Cameron’s Libya is Blair’s Iraq. As with Iraq, the dying continues daily.
The pontification also from a Prime Minister backing funding for the cannibalistic orientated insurgents in Syria, the beheading, dismembering, looting, displacing, kidnapping, chemical weapons lobbying, child killing, infanticide-bent crazies, including those from his own country.
In Sri Lanka he demanded the country ensure “credible, transparent and independent investigations into alleged war crimes” and said if this did not happen by the March deadline, he arbitrarily imposed, he would press the UN Human Rights Council to hold an international inquiry. Further: “truth telling”, he said, was essential. To cite hypocrisy of breathtaking proportions has become a redundant accusation, but words are failing.

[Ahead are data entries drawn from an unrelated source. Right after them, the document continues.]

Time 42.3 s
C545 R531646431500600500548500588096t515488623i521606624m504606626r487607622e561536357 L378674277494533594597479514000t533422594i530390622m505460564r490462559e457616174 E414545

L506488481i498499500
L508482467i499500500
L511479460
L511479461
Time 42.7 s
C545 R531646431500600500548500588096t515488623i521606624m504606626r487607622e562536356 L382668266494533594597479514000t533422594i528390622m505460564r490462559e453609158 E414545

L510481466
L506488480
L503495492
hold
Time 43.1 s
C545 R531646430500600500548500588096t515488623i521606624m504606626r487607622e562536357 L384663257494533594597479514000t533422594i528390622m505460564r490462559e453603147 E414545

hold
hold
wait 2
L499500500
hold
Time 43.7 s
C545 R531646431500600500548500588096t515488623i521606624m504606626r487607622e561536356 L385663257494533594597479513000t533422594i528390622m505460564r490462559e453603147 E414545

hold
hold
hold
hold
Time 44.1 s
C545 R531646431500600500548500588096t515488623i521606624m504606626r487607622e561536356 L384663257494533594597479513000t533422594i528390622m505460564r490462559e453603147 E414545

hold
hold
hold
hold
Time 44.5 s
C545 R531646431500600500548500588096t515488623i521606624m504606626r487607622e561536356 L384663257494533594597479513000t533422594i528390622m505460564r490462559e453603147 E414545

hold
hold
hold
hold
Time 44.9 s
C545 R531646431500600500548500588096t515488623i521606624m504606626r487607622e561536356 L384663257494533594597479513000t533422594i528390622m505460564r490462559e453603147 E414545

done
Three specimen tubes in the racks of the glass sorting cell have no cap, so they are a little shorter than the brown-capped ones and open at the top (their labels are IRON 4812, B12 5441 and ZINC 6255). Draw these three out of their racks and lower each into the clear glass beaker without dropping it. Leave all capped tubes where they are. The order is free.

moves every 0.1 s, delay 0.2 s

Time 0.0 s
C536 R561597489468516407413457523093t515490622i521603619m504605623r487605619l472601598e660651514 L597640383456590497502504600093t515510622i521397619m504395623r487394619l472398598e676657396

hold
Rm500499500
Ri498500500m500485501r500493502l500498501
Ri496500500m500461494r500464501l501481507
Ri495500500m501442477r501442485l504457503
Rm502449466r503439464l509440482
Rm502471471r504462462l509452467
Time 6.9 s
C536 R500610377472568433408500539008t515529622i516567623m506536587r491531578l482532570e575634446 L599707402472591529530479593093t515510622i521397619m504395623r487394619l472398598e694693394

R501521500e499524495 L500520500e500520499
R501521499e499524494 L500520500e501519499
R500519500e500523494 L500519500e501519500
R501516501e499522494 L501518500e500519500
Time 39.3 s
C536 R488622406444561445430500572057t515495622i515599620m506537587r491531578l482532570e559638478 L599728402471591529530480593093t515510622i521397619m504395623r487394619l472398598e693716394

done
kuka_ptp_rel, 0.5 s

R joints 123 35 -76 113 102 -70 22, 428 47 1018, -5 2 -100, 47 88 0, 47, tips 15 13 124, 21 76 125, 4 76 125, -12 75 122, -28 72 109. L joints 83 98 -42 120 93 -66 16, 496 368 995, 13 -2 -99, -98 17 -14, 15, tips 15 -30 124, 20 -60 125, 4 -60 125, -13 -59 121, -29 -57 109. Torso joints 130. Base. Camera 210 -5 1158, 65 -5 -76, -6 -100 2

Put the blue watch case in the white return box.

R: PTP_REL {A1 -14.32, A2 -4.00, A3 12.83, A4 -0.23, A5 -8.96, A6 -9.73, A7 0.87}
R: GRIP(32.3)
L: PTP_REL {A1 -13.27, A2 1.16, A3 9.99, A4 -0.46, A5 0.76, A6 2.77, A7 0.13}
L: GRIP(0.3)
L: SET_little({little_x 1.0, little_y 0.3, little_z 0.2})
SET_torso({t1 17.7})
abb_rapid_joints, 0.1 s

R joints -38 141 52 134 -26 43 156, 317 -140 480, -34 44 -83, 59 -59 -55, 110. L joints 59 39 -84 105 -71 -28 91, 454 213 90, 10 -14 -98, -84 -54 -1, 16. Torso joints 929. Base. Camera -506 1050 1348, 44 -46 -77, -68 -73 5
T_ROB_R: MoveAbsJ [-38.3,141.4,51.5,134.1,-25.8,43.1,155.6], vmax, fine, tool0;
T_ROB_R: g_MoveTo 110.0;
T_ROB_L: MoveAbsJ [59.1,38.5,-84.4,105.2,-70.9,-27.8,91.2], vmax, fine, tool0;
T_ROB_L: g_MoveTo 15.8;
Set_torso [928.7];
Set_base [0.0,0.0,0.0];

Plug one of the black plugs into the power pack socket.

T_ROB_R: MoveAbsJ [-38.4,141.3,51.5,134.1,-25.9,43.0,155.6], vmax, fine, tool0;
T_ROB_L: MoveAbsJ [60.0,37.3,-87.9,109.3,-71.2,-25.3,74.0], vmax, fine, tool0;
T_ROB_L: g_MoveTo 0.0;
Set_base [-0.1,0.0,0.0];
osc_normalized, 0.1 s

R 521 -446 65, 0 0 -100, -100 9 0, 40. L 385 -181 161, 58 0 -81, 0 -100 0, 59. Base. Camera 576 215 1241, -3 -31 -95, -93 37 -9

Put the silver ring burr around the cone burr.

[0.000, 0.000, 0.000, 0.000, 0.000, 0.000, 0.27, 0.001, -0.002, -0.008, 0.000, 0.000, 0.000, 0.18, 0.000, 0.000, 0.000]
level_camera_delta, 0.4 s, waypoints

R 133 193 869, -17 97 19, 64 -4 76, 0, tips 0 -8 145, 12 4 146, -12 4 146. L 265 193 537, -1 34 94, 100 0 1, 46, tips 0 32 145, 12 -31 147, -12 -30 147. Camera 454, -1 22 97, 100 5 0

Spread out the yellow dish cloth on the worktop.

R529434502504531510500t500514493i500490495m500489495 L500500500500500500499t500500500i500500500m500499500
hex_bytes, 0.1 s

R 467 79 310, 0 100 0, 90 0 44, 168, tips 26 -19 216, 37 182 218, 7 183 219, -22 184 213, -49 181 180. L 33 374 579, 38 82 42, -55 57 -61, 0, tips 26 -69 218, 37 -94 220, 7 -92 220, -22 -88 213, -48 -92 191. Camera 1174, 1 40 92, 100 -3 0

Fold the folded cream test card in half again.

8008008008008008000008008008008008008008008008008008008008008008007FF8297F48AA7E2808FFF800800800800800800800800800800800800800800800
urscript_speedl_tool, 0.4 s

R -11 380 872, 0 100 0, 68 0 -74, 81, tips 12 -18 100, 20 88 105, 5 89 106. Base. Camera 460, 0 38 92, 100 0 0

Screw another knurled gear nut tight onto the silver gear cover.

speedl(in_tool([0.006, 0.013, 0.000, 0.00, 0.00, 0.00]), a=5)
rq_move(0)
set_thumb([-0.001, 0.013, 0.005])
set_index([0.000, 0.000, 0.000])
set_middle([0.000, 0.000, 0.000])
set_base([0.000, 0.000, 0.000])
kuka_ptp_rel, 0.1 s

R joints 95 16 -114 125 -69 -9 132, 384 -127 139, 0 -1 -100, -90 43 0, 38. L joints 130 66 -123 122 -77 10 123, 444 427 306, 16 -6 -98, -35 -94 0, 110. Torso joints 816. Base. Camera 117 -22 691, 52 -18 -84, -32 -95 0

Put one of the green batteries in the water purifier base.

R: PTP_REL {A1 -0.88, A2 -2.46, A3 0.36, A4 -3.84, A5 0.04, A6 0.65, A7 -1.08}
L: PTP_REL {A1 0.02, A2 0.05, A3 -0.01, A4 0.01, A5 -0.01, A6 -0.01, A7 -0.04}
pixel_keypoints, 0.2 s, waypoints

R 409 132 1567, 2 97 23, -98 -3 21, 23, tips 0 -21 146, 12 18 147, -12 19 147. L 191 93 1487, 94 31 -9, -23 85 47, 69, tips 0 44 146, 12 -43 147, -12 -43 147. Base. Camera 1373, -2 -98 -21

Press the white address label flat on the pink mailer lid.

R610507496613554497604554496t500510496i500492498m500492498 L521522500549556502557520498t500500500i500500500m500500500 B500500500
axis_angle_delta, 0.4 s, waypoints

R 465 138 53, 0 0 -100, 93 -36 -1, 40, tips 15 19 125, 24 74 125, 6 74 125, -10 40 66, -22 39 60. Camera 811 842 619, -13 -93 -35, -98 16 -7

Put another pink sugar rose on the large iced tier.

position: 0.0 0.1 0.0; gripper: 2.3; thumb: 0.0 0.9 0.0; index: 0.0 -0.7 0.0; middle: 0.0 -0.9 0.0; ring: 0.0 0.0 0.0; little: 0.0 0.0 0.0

In the event Cameron: “ … left Colombo having failed to secure any concessions from President Rajapaksa or persuade fellow leaders to criticise Sri Lanka’s record in a communique”, reported the Guardian (16th November.)
As the Prime Minster slunk out, President Mahinda Rajapaksa delivered an apt, withering reaction: “People in glass houses shouldn’t throw stones”, he responded.
Ironically, in spite a tragic recent past, Sri Lanka is the only country in South Asia rated high on the Human Development Index. The UK and “allies” recent victims, Iraq, Libya, Afghanistan barely make it to the bottom.
David Cameron returned to Britain still having to grapple with how to evade delivering truth to the Chilcot Inquiry.
Hopefully he will read a letter from writer Lesley Docksey (Independent, 18th November 2013.)
It was British taxpayers’ money that funded the Chilcot Inquiry, and this taxpayer wants her money’s worth. All the British government papers concerning the sorry affair of an invasion of another country belong to this nation, not to the United States, not to Tony Blair, not to the current government. Taxpayers aren’t here to save the faces of politicians.
Nor is it, in the words of the Cabinet Office, ‘in the public’s interest’ that exchanges between the UK Prime Minister and the US President are kept secret’ – sorry, ‘privileged’ – from those who are paying their wages. The phrase ‘in the public interest’ only ever means the interests of the government of the day.
Unless Sir John Chilcot and his team can publish a full and honest report, no lessons will be learnt by future governments. But then, if those lessons were learnt, and we the public knew (as in fact we do) what they were, this country would find it difficult to ever invade anywhere ever again.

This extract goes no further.